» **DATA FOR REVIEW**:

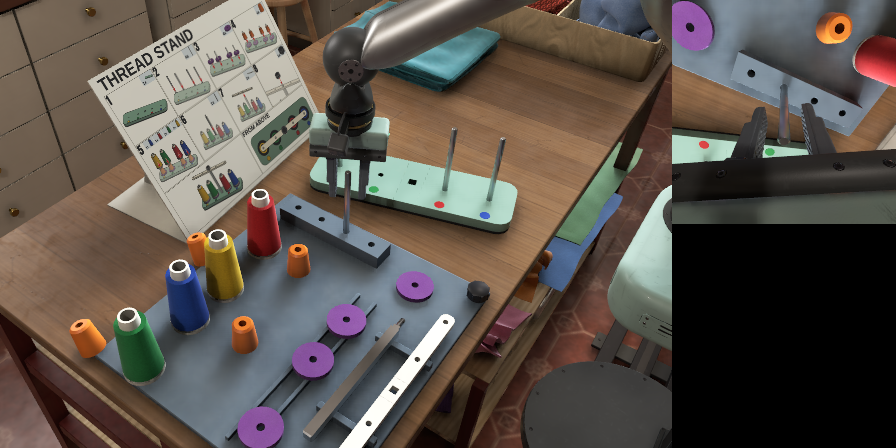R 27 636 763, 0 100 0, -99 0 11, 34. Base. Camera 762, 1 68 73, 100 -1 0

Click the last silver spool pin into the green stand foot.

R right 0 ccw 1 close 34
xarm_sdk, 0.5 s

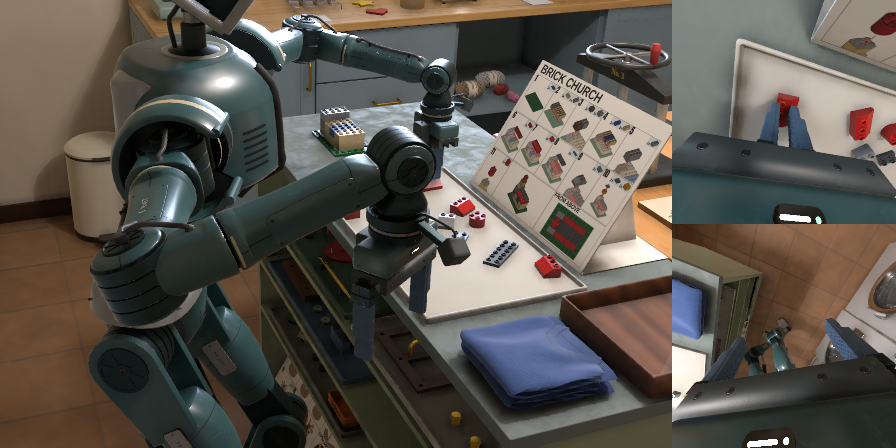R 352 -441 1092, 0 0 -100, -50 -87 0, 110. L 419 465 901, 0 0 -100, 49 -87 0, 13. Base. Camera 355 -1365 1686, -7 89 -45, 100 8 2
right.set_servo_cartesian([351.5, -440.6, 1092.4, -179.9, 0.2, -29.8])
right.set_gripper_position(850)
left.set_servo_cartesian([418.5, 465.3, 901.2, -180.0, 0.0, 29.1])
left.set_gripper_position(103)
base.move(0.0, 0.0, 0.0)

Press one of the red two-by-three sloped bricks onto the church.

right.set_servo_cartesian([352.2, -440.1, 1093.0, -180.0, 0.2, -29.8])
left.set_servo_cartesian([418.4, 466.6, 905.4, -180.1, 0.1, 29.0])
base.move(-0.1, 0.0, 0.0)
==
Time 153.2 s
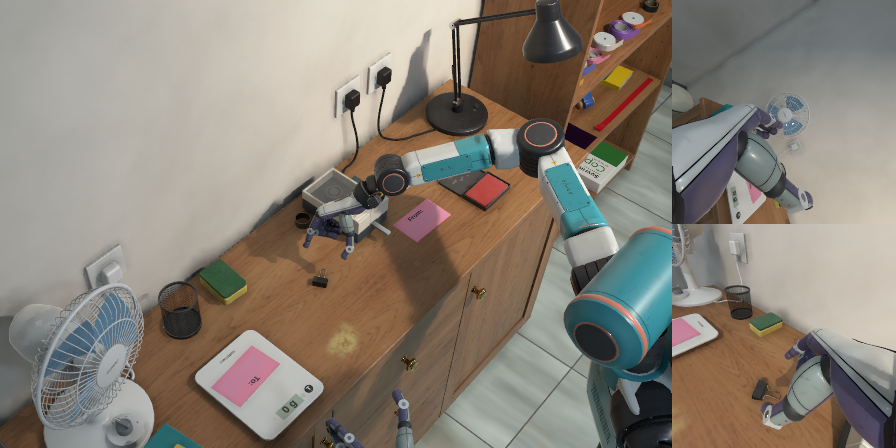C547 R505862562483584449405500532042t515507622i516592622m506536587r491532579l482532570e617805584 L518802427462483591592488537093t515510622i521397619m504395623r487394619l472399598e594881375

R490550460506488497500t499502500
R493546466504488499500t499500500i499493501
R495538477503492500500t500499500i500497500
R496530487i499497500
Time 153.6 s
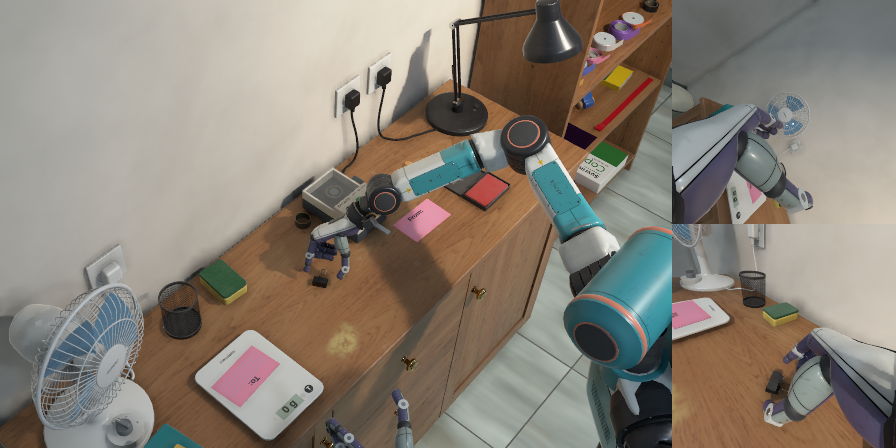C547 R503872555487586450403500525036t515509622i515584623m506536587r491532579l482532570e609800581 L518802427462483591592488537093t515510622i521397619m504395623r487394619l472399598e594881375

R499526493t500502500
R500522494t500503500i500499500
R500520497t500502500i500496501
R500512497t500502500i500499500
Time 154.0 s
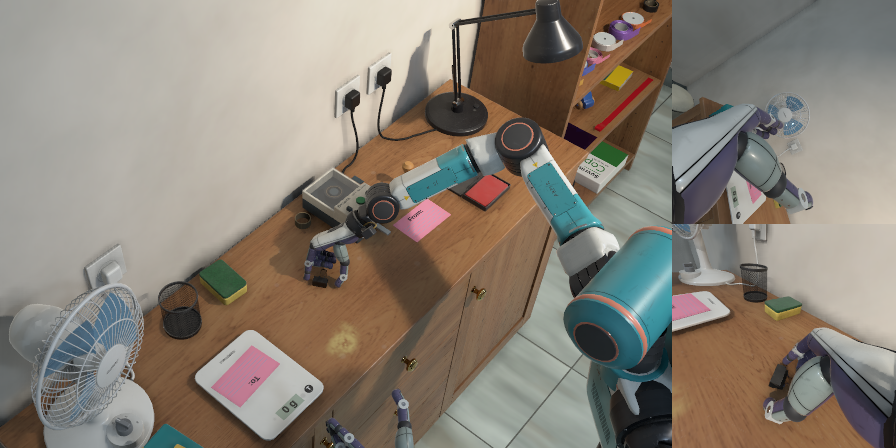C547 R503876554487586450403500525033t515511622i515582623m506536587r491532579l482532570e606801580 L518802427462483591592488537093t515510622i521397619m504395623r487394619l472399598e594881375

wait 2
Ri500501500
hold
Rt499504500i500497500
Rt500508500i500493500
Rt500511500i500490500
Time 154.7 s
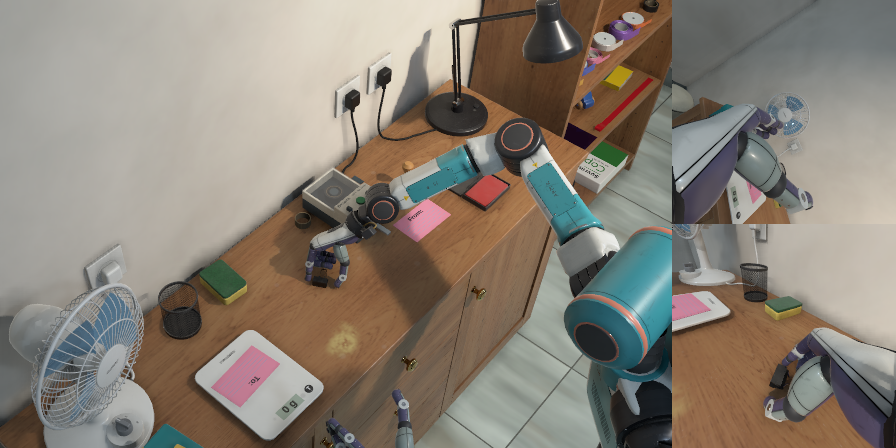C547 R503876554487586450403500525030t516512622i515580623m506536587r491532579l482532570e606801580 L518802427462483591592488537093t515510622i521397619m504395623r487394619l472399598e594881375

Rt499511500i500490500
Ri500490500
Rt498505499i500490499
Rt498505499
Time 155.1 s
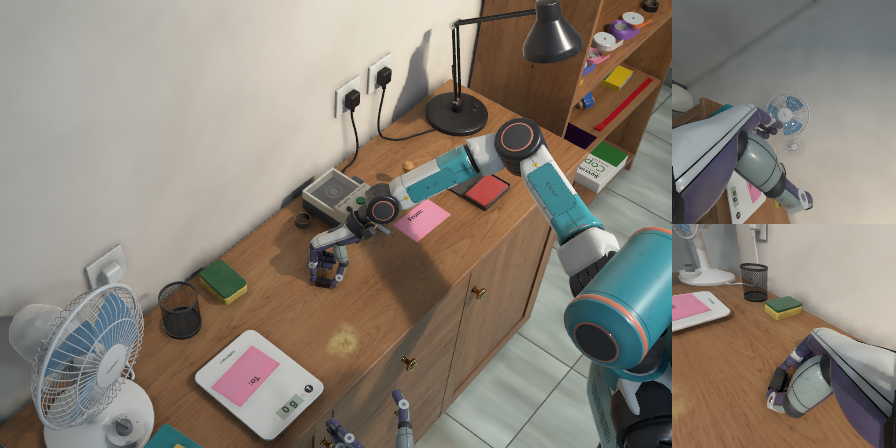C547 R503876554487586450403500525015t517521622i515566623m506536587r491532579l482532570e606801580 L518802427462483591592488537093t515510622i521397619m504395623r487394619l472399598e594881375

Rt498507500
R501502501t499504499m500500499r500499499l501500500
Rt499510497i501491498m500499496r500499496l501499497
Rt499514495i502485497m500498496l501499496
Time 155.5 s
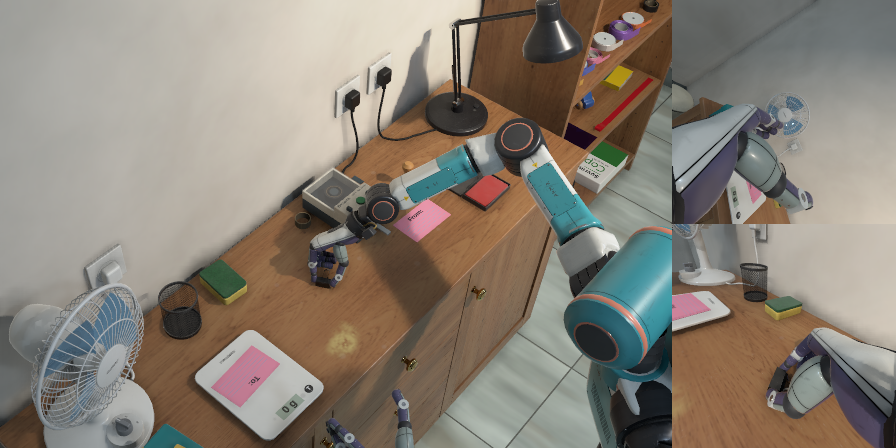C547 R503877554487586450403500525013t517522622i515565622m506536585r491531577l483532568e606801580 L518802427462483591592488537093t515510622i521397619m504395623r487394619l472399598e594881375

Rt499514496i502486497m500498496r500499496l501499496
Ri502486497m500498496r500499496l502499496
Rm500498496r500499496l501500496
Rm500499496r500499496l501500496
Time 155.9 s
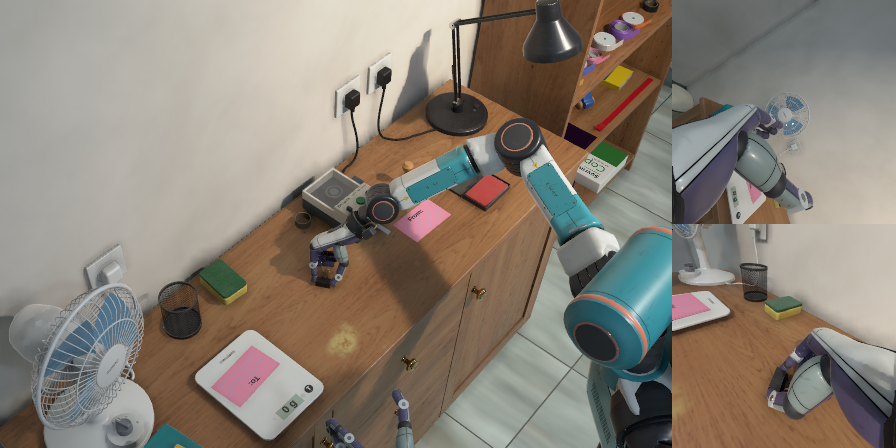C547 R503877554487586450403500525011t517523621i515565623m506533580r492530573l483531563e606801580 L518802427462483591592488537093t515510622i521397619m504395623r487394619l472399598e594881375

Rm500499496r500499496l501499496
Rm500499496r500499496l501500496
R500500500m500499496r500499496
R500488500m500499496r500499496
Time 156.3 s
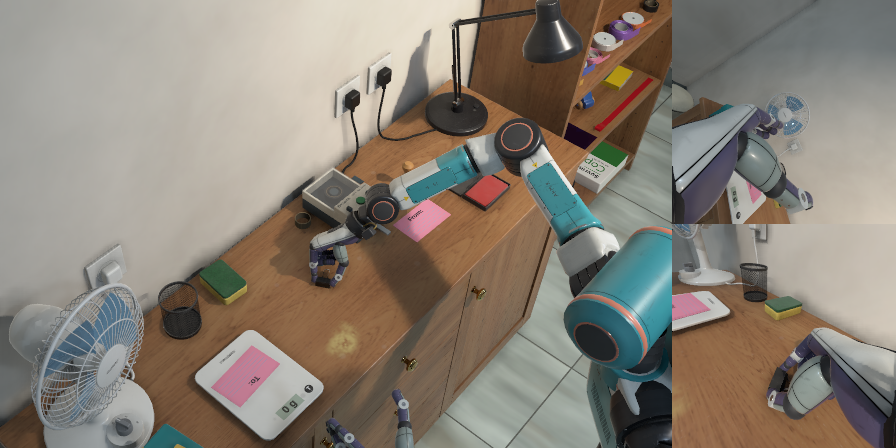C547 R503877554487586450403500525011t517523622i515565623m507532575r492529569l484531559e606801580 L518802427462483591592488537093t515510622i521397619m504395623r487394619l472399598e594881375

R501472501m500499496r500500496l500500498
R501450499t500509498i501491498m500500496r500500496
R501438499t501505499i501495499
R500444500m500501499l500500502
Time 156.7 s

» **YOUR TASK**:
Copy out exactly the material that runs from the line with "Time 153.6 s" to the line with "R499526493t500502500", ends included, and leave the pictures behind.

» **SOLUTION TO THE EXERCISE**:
Time 153.6 s
C547 R503872555487586450403500525036t515509622i515584623m506536587r491532579l482532570e609800581 L518802427462483591592488537093t515510622i521397619m504395623r487394619l472399598e594881375

R499526493t500502500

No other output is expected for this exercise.